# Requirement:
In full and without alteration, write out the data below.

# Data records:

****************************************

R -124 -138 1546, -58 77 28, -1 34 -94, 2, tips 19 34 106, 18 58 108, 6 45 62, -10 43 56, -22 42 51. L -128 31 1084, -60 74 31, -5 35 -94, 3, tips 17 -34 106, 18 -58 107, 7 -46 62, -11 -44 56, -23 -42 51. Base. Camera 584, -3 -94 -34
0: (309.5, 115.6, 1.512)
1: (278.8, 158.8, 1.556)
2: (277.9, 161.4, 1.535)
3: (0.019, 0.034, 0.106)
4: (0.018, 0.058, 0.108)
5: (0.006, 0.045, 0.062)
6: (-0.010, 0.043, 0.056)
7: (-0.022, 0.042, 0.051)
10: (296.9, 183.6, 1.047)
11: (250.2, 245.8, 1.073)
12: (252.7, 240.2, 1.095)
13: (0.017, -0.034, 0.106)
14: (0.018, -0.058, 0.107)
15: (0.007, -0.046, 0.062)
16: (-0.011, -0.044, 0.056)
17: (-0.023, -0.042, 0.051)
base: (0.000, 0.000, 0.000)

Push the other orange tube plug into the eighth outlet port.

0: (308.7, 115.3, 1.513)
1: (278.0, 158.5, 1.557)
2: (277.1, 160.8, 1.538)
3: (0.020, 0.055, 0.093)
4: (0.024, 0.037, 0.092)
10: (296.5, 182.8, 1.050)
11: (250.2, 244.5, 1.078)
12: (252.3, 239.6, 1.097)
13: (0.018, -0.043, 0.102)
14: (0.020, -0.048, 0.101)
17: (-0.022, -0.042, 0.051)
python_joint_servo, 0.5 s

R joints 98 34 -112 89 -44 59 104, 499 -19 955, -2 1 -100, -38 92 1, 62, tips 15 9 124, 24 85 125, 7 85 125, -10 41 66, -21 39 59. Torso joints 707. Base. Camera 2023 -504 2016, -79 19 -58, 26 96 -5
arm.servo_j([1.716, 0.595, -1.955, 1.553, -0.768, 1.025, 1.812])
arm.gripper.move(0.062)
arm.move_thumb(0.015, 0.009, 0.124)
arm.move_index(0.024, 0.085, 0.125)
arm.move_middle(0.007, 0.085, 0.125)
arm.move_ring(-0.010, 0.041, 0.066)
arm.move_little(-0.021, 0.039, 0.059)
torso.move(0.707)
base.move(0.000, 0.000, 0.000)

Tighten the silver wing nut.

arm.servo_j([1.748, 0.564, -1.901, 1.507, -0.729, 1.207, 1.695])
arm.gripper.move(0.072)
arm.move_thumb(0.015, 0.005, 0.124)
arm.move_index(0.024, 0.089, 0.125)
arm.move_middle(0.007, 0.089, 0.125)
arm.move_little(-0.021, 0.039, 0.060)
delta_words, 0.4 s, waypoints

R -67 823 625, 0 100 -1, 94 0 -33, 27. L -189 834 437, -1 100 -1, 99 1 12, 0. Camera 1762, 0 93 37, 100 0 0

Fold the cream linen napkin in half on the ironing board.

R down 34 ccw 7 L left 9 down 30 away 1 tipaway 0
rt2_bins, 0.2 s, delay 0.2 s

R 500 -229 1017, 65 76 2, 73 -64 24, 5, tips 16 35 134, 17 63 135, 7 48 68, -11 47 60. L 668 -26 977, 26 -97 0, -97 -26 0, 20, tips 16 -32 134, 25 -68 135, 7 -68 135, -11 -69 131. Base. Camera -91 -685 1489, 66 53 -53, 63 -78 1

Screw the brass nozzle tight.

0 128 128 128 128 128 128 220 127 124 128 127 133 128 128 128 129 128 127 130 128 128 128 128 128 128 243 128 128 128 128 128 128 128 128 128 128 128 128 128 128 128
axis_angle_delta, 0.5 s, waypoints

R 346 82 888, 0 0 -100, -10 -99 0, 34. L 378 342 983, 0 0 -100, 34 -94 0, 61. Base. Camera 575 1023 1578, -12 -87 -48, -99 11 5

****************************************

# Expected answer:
R -124 -138 1546, -58 77 28, -1 34 -94, 2, tips 19 34 106, 18 58 108, 6 45 62, -10 43 56, -22 42 51. L -128 31 1084, -60 74 31, -5 35 -94, 3, tips 17 -34 106, 18 -58 107, 7 -46 62, -11 -44 56, -23 -42 51. Base. Camera 584, -3 -94 -34
0: (309.5, 115.6, 1.512)
1: (278.8, 158.8, 1.556)
2: (277.9, 161.4, 1.535)
3: (0.019, 0.034, 0.106)
4: (0.018, 0.058, 0.108)
5: (0.006, 0.045, 0.062)
6: (-0.010, 0.043, 0.056)
7: (-0.022, 0.042, 0.051)
10: (296.9, 183.6, 1.047)
11: (250.2, 245.8, 1.073)
12: (252.7, 240.2, 1.095)
13: (0.017, -0.034, 0.106)
14: (0.018, -0.058, 0.107)
15: (0.007, -0.046, 0.062)
16: (-0.011, -0.044, 0.056)
17: (-0.023, -0.042, 0.051)
base: (0.000, 0.000, 0.000)

Push the other orange tube plug into the eighth outlet port.

0: (308.7, 115.3, 1.513)
1: (278.0, 158.5, 1.557)
2: (277.1, 160.8, 1.538)
3: (0.020, 0.055, 0.093)
4: (0.024, 0.037, 0.092)
10: (296.5, 182.8, 1.050)
11: (250.2, 244.5, 1.078)
12: (252.3, 239.6, 1.097)
13: (0.018, -0.043, 0.102)
14: (0.020, -0.048, 0.101)
17: (-0.022, -0.042, 0.051)
python_joint_servo, 0.5 s

R joints 98 34 -112 89 -44 59 104, 499 -19 955, -2 1 -100, -38 92 1, 62, tips 15 9 124, 24 85 125, 7 85 125, -10 41 66, -21 39 59. Torso joints 707. Base. Camera 2023 -504 2016, -79 19 -58, 26 96 -5
arm.servo_j([1.716, 0.595, -1.955, 1.553, -0.768, 1.025, 1.812])
arm.gripper.move(0.062)
arm.move_thumb(0.015, 0.009, 0.124)
arm.move_index(0.024, 0.085, 0.125)
arm.move_middle(0.007, 0.085, 0.125)
arm.move_ring(-0.010, 0.041, 0.066)
arm.move_little(-0.021, 0.039, 0.059)
torso.move(0.707)
base.move(0.000, 0.000, 0.000)

Tighten the silver wing nut.

arm.servo_j([1.748, 0.564, -1.901, 1.507, -0.729, 1.207, 1.695])
arm.gripper.move(0.072)
arm.move_thumb(0.015, 0.005, 0.124)
arm.move_index(0.024, 0.089, 0.125)
arm.move_middle(0.007, 0.089, 0.125)
arm.move_little(-0.021, 0.039, 0.060)
delta_words, 0.4 s, waypoints

R -67 823 625, 0 100 -1, 94 0 -33, 27. L -189 834 437, -1 100 -1, 99 1 12, 0. Camera 1762, 0 93 37, 100 0 0

Fold the cream linen napkin in half on the ironing board.

R down 34 ccw 7 L left 9 down 30 away 1 tipaway 0
rt2_bins, 0.2 s, delay 0.2 s

R 500 -229 1017, 65 76 2, 73 -64 24, 5, tips 16 35 134, 17 63 135, 7 48 68, -11 47 60. L 668 -26 977, 26 -97 0, -97 -26 0, 20, tips 16 -32 134, 25 -68 135, 7 -68 135, -11 -69 131. Base. Camera -91 -685 1489, 66 53 -53, 63 -78 1

Screw the brass nozzle tight.

0 128 128 128 128 128 128 220 127 124 128 127 133 128 128 128 129 128 127 130 128 128 128 128 128 128 243 128 128 128 128 128 128 128 128 128 128 128 128 128 128 128
axis_angle_delta, 0.5 s, waypoints

R 346 82 888, 0 0 -100, -10 -99 0, 34. L 378 342 983, 0 0 -100, 34 -94 0, 61. Base. Camera 575 1023 1578, -12 -87 -48, -99 11 5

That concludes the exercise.